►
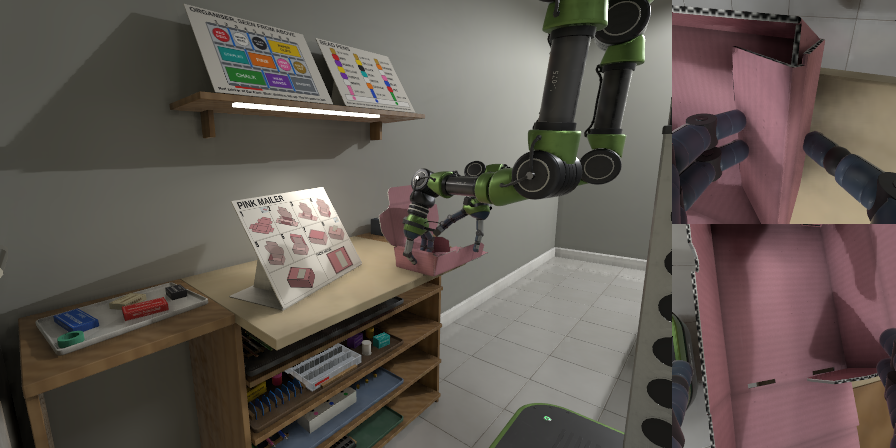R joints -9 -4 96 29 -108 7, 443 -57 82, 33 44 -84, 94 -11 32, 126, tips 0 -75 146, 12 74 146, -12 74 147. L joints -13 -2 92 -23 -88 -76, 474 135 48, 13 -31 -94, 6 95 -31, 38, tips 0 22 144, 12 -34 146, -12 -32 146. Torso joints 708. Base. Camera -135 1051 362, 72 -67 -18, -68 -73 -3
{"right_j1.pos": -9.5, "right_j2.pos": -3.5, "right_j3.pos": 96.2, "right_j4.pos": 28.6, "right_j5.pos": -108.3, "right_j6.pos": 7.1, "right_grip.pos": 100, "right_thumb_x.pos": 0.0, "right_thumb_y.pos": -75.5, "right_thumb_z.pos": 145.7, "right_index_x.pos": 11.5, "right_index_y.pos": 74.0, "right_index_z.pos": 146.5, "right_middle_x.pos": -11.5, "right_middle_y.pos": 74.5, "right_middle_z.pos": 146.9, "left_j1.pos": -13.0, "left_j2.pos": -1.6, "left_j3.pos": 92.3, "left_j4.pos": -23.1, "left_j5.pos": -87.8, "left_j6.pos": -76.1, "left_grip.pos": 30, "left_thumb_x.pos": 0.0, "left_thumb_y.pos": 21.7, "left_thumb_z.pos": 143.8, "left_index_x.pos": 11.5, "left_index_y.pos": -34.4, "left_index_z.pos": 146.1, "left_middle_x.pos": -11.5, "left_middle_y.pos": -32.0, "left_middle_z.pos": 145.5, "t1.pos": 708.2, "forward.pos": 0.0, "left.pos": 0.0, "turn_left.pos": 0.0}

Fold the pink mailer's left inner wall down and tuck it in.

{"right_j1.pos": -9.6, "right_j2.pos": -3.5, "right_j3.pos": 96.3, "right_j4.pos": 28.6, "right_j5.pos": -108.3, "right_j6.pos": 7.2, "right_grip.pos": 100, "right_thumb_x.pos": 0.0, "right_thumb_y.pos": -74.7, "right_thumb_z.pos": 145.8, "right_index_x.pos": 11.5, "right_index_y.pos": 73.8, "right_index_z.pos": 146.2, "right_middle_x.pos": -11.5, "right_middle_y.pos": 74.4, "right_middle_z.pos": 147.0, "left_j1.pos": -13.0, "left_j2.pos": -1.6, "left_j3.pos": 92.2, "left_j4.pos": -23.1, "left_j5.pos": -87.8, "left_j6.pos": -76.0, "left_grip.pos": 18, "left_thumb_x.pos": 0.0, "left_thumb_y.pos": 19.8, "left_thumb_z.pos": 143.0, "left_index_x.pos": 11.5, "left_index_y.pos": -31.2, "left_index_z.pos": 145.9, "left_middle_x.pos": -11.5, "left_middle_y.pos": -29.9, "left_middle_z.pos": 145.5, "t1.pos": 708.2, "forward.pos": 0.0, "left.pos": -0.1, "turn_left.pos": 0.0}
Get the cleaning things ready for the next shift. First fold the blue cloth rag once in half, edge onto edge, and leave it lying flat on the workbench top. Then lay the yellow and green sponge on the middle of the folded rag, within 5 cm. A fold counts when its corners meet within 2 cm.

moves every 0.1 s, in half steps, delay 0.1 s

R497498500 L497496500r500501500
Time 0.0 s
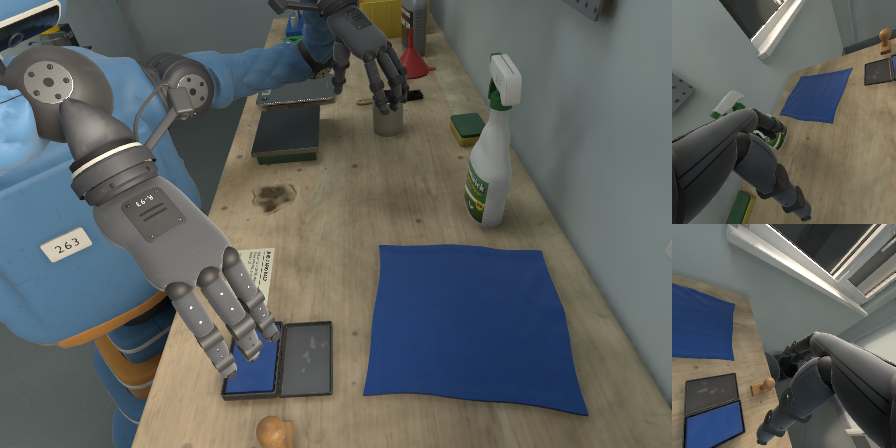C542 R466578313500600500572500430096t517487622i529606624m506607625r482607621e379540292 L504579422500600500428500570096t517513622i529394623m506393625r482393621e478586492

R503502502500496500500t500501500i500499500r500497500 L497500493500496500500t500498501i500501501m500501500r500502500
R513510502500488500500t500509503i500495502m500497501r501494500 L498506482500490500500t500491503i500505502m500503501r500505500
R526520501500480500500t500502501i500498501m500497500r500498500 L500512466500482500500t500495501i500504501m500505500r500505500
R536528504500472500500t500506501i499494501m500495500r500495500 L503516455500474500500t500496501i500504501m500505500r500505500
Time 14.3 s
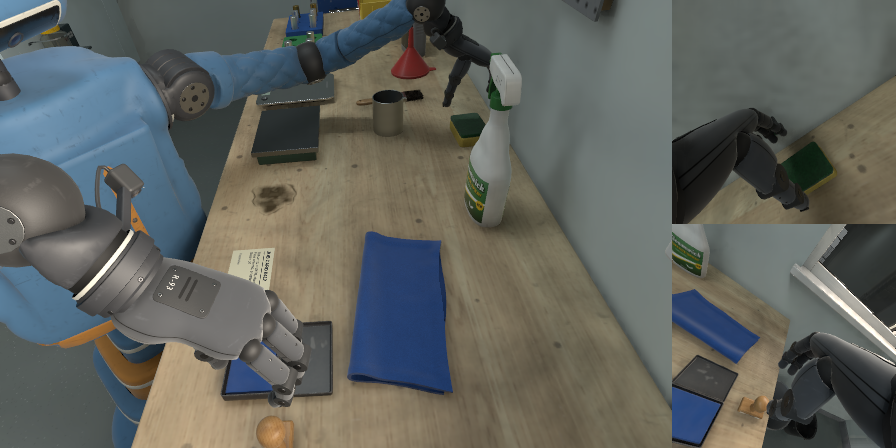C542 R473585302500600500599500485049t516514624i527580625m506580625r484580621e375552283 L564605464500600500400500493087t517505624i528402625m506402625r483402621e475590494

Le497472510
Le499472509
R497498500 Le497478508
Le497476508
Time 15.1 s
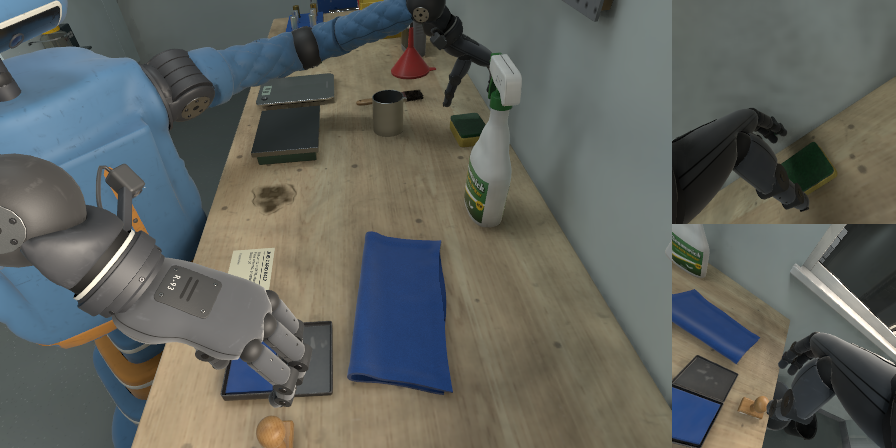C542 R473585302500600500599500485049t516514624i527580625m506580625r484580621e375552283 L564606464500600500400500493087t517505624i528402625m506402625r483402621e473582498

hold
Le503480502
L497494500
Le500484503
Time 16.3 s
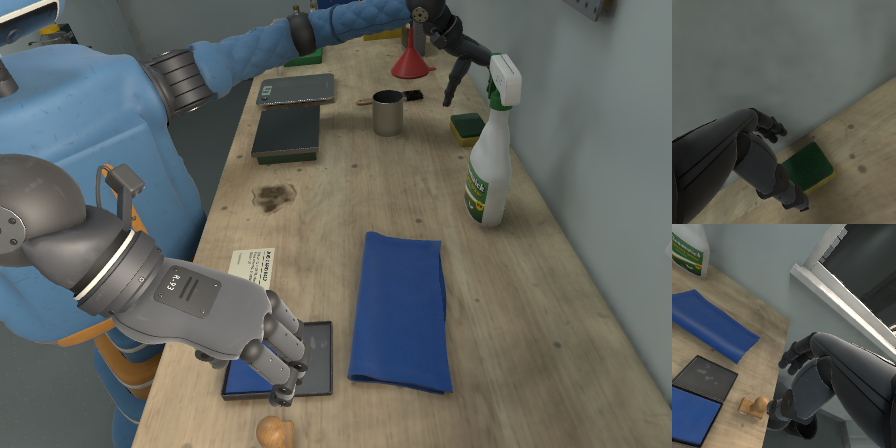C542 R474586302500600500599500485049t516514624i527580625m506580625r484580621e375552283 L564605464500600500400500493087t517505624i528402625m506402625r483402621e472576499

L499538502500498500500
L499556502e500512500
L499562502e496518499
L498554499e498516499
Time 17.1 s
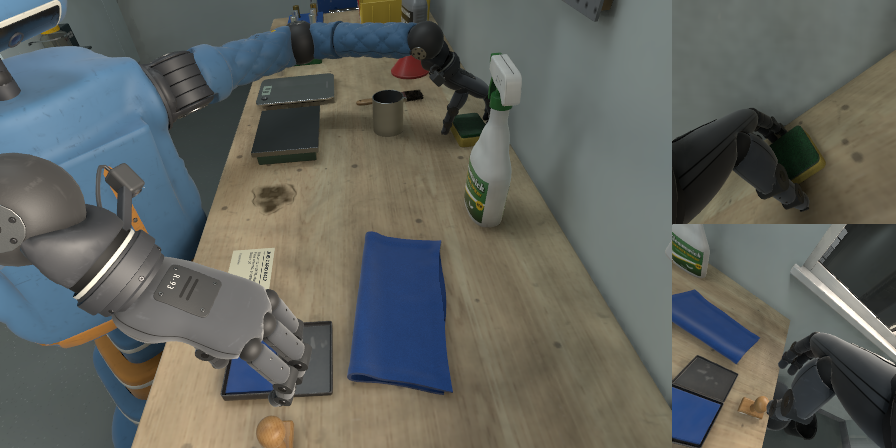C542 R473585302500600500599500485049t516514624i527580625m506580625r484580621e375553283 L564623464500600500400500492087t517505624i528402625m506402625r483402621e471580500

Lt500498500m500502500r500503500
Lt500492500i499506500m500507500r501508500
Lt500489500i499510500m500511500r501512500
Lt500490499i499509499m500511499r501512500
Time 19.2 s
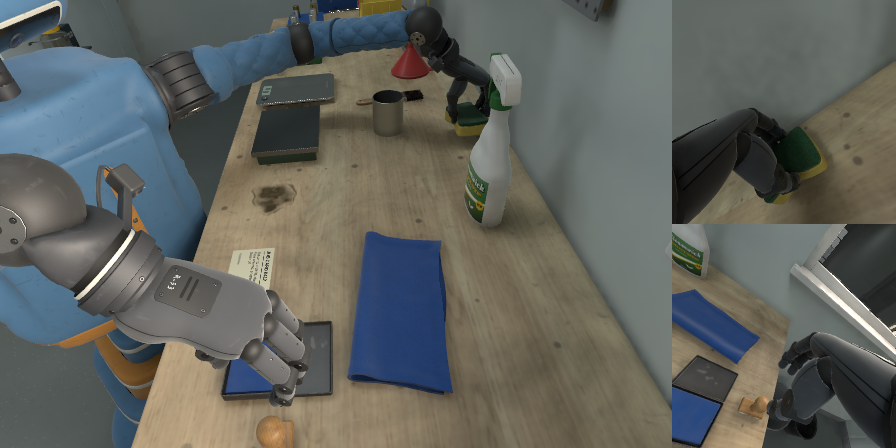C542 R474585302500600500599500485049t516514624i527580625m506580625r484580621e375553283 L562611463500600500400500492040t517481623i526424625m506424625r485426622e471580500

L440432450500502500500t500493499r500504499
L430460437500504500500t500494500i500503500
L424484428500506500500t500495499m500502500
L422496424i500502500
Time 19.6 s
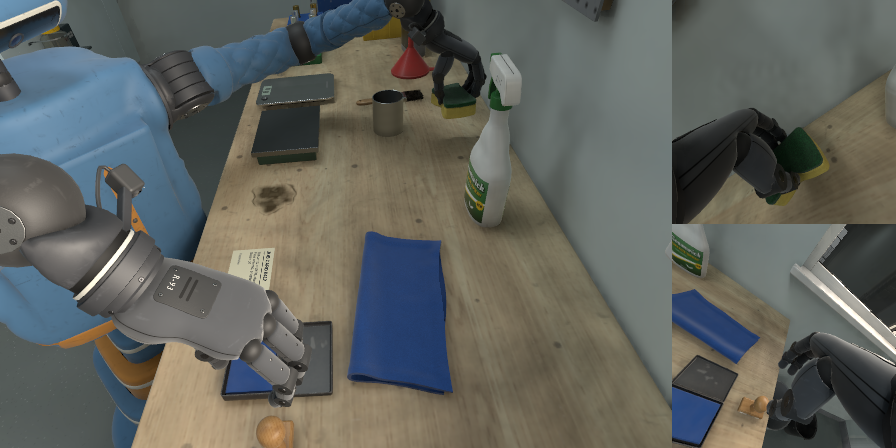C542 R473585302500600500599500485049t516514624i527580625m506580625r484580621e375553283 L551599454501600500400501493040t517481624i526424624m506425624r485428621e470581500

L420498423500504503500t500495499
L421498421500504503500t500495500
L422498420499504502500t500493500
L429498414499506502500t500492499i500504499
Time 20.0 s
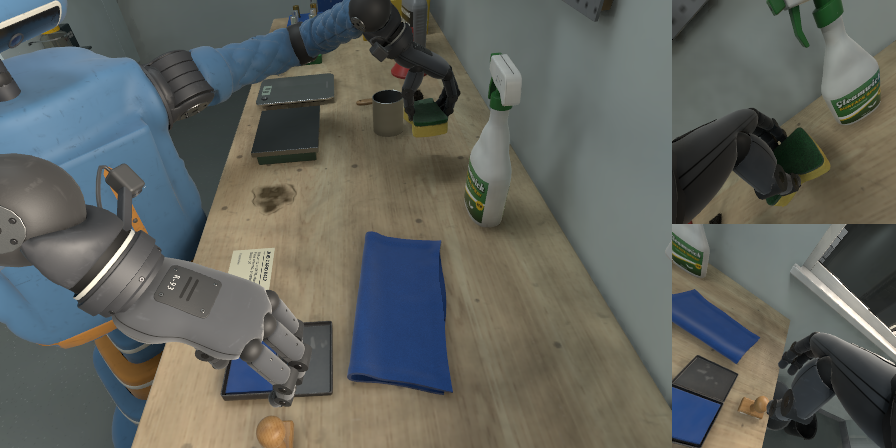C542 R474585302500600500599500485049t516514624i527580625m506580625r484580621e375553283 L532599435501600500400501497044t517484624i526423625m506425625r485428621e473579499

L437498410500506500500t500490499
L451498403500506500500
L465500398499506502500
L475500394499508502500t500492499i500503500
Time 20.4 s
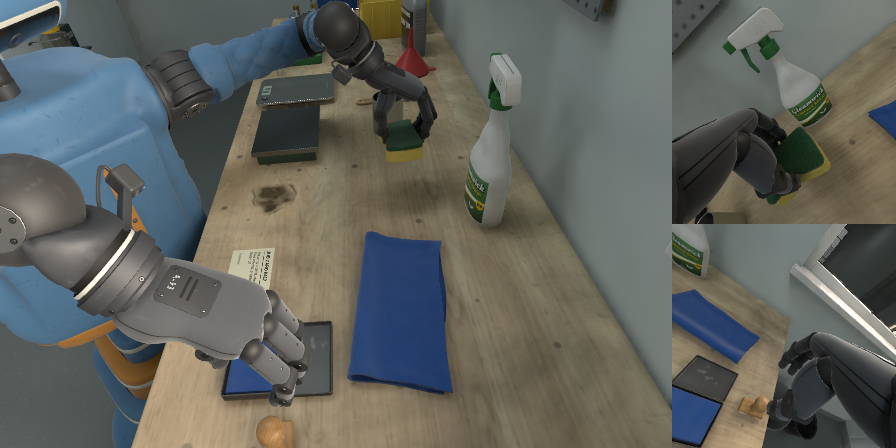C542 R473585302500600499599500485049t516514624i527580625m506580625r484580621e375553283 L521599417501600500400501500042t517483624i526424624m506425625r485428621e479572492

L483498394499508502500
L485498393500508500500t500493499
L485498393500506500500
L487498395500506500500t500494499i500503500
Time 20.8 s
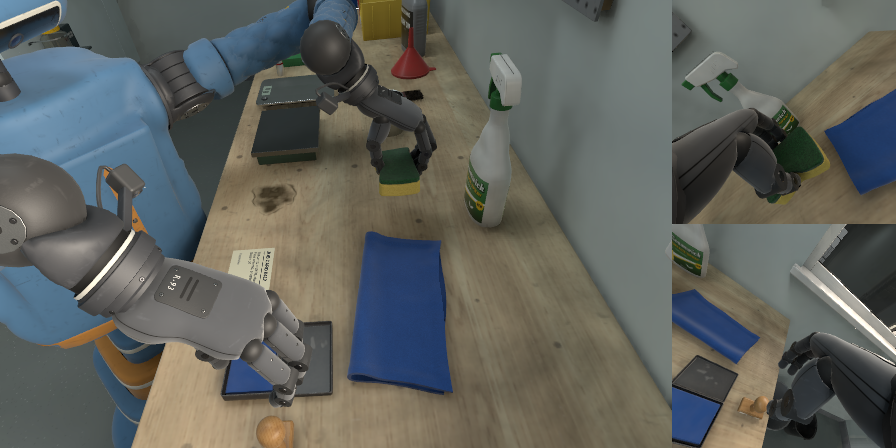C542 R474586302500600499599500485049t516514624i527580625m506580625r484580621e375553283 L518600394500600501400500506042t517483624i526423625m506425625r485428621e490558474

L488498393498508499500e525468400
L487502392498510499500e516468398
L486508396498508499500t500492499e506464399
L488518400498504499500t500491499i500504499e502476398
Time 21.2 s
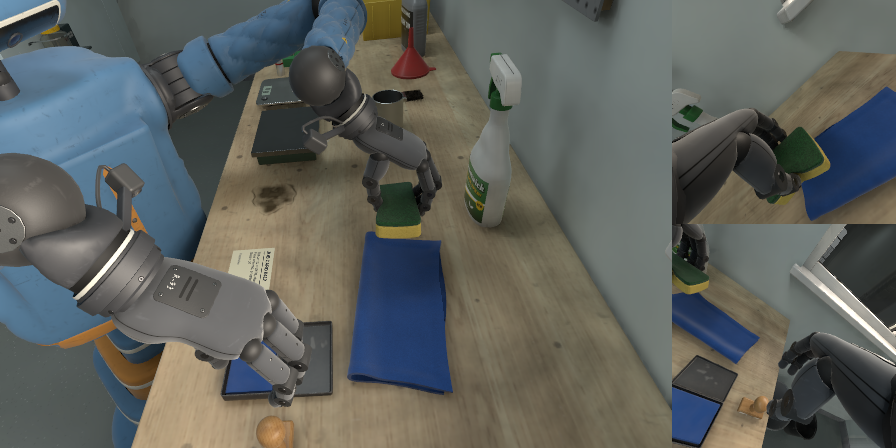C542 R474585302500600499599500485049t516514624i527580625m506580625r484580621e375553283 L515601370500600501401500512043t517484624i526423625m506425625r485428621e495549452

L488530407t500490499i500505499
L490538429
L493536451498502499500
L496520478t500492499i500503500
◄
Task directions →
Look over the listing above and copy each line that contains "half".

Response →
Get the cleaning things ready for the next shift. First fold the blue cloth rag once in half, edge onto edge, and leave it lying flat on the workbench top. Then lay the yellow and green sponge on the middle of the folded rag, within 5 cm. A fold counts when its corners meet within 2 cm.
moves every 0.1 s, in half steps, delay 0.1 s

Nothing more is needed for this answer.